Some of his colleagues knew his reputation for blunders, and had predicted something like this would happen.
The career of Britain’s most senior counter-terrorism officer, Bob Quick, came to a swift conclusion after he accidentally disclosed classified data by carrying secret documents in a transparent folder as he stepped out a car in Downing Street moments before attending a briefing.
The documents revealed details of an MI5 surveillance operation and, prompted by this embarrassing incdent, the police was obliged to advance plans for raids on target premises in the Midlands.
More than ten Pakistani college students were detained, and are now to be deported because of breaches of the immigration rules, but none are to be charged with terrorist-related offences.
This episode led, quite properly, to Quick’s swift resignation, as was inevitable when the only person willing to defend his behaviour publicly was the discredited former London mayor, Ken Livingston.
Some of his colleagues knew his reputation for blunders, and had predicted something like this would happen.

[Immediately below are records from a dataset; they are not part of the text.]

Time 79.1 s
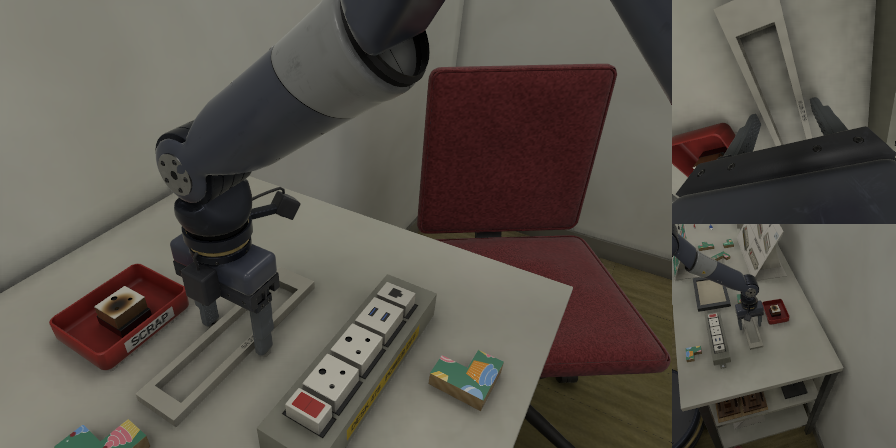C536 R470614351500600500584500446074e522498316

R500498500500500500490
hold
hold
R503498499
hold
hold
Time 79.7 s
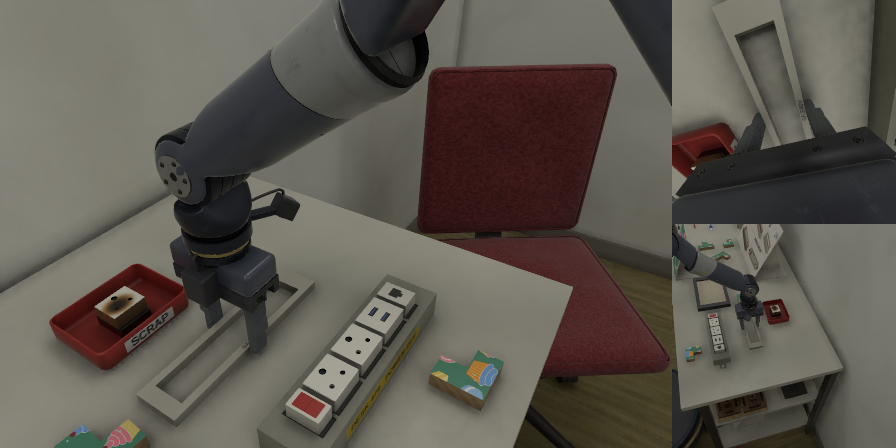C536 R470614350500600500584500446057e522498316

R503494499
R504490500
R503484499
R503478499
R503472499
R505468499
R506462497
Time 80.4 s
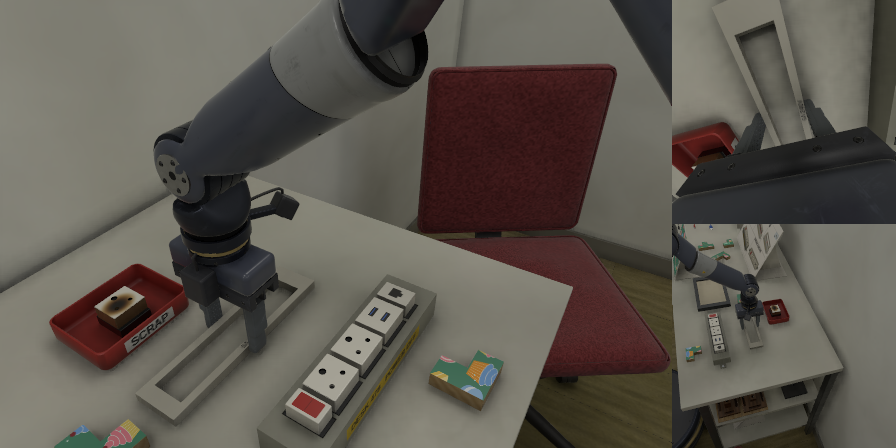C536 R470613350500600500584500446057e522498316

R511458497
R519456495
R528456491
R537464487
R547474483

It will be recalled that Quick had been the police officer responsible for the heavy-handed investigation of Home Office leaks to Damian Green, the Tory front-bench critic of dubious official immigration statistics and the government’s habit of massaging them.
Astonishingly, Green himself was arrested and his House of Commons office was searched in an unprecedented abuse of Parliamentary convention.
When the Mail on Sunday later revealed that Quick’s wife had been running a minicab business from their home, the police officer made some slightly disparaging remarks about the Tories which suggested he had not fully grasped the principle that public servants should keep their political opinions to themselves.
So has the public been served well by Bob Quick? He would probably argue that he was misled by Downing Street into conducting a top-level leak enquiry after having been told that national security was involved.
In reality, of course, the only issue at stake was the government’s manipulation of official statistics, none of it impinging on the country’s security.
Precisely what he was told by Downing Street will doubtless emerge as more outraged MPs pursue the Cabinet Secretary, Sir Gus O’Donnell for answers that could put another career in jeopardy.